Message Queues & Event Streaming
Why This Matters
Asynchronous messaging is how large-scale systems decouple services, handle spikes, and enable event-driven architectures. Every FAANG system uses message queues.
Core Concepts
Synchronous vs Asynchronous
Synchronous (tight coupling):
Order Service → Payment Service → Inventory Service → Notification Service
(each waits for the next, one failure breaks the chain)
Asynchronous (loose coupling):
Order Service → Message Queue → Payment Service (consumes when ready)
→ Inventory Service (consumes when ready)
→ Notification Service (consumes when ready)
Benefits of Async Messaging
- Decoupling — producer doesn't know/care about consumers
- Buffering — absorb traffic spikes
- Reliability — messages persist until processed
- Scalability — add more consumers independently
- Failure isolation — consumer failure doesn't affect producer
Message Queue Patterns
Point-to-Point (Queue)
Producer → Queue → Consumer (one consumer per message)
- Competing consumers — multiple consumers pull from same queue
- Message removed after acknowledgment
- Use for: task distribution, work queues, job processing
Publish/Subscribe (Topic)
Publisher → Topic → Subscriber A (gets all messages)
→ Subscriber B (gets all messages)
→ Subscriber C (gets all messages)
- One message delivered to ALL subscribers
- Use for: event notification, fan-out, broadcasting
Consumer Groups (Kafka-style)
Producer → Topic (3 partitions) → Consumer Group A (3 consumers → 1 per partition)

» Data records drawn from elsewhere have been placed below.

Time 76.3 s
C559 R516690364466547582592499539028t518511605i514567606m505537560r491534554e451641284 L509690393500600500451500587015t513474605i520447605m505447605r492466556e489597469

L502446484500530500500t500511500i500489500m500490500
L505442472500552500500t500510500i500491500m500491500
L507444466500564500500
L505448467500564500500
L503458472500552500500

→ Consumer Group B (2 consumers)
- Within a group: each partition consumed by exactly one consumer
- Across groups: each group gets all messages
- Combines queue semantics (within group) with pub/sub (across groups)
Key Technologies
Apache Kafka
Distributed event streaming platform — the industry standard.
Architecture:
Producers → Kafka Cluster (Brokers) → Consumers
↓
Topics → Partitions → Segments (on disk)
↓
ZooKeeper / KRaft (metadata management)
Key Concepts:
- Topic — logical channel for events
- Partition — ordered, immutable append-only log within a topic
- Offset — position of a message within a partition
- Consumer group — set of consumers that share partitions
- Broker — Kafka server that stores partitions
- Replication factor — copies of each partition (typically 3)
Why Kafka is special:
- Persistent log — messages stored on disk, retained for days/weeks/forever
- Replay — consumers can re-read from any offset
- High throughput — millions of messages/sec (sequential disk I/O)

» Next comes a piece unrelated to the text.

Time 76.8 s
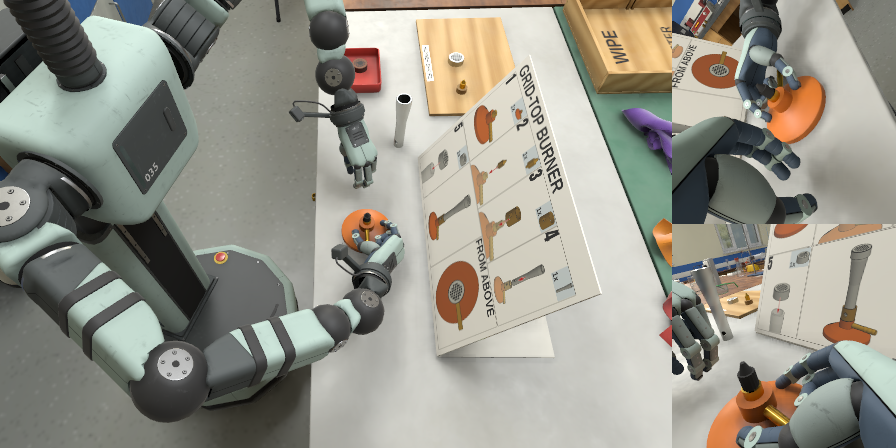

- Ordering — guaranteed within a partition
- Exactly-once semantics (with idempotent producer + transactional consumer)
When to use Kafka:
- Event streaming, log aggregation, metrics pipelines
- Event sourcing, CQRS
- Real-time analytics
- Data integration between systems
- Change Data Capture (CDC)
RabbitMQ
Traditional message broker with rich routing.
Key Features:
- AMQP protocol — standardized messaging
- Exchange types: Direct, Fanout, Topic, Headers
- Message acknowledgment — consumer confirms processing
- Dead Letter Queue — failed messages routed to DLQ
- Priority queues — process urgent messages first
- Flexible routing — route by header, key, pattern
When to use RabbitMQ:
- Complex routing requirements
- Task queues with priority
- RPC over messaging
- When you need per-message acknowledgment
- Smaller scale than Kafka
Amazon SQS
Fully managed queue service.
- Standard queue: at-least-once delivery, best-effort ordering, unlimited throughput
- FIFO queue: exactly-once processing, strict ordering, 3,000 msg/s
- Dead Letter Queue — automatic move after N failures
- Visibility timeout — message invisible to others while being processed
- Long polling — reduce empty responses
Comparison
| Feature | Kafka | RabbitMQ | SQS |
|---|---|---|---|
| Model | Log-based streaming | Traditional broker | Managed queue |
| Throughput | Very high (millions/s) | Medium (tens of K/s) | High (unlimited*) |
| Ordering | Per partition | Per queue | FIFO or best-effort |
| Retention | Configurable (days to forever) | Until consumed | 14 days max |
| Replay | Yes (seek to any offset) | No | No |
| Routing | Partition key | Complex exchange routing | Simple queue |
| Operations | Complex (brokers, ZK) | Medium | Zero (managed) |
| Use case | Streaming, pipelines | Task queues, routing | Simple async tasks |
Message Delivery Guarantees
| Guarantee | Meaning | How | Trade-off |
|---|---|---|---|
| At-most-once | Message may be lost, never duplicated | Fire and forget, no ack | Fastest, lossy |
| At-least-once | Message never lost, may be duplicated | Ack after processing, retry on failure | Most common |
| Exactly-once | Message processed exactly once | Idempotent processing + transactional commits | Slowest, most complex |
Interview tip: "At-least-once delivery with idempotent consumers" is the standard answer. True exactly-once is expensive and rarely needed if consumers are idempotent.
Dead Letter Queues (DLQ)
Main Queue → Consumer → Fails 3 times → Dead Letter Queue
↓
Manual inspection or
automated retry later
Why DLQ matters:
- Prevents poison messages from blocking the queue
- Allows investigation of failures
- Can set up alerts on DLQ growth
- Enables manual or automated retry
Event-Driven Architecture
Event Notification
Order Service publishes: "OrderCreated"
→ Payment Service: charges card
→ Inventory Service: reserves stock
→ Email Service: sends confirmation
Producers don't know about consumers. Add new consumers without changing producers.
Event Sourcing
Instead of storing current state, store all events:
Events:
1. AccountCreated { id: "123", name: "Zineddine" }
2. FundsDeposited { id: "123", amount: 1000 }
3. FundsWithdrawn { id: "123", amount: 200 }
Current state (derived): balance = 800
Pros: Complete audit trail, can rebuild state, temporal queries Cons: Complex queries, eventual consistency, storage growth
CQRS (Command Query Responsibility Segregation)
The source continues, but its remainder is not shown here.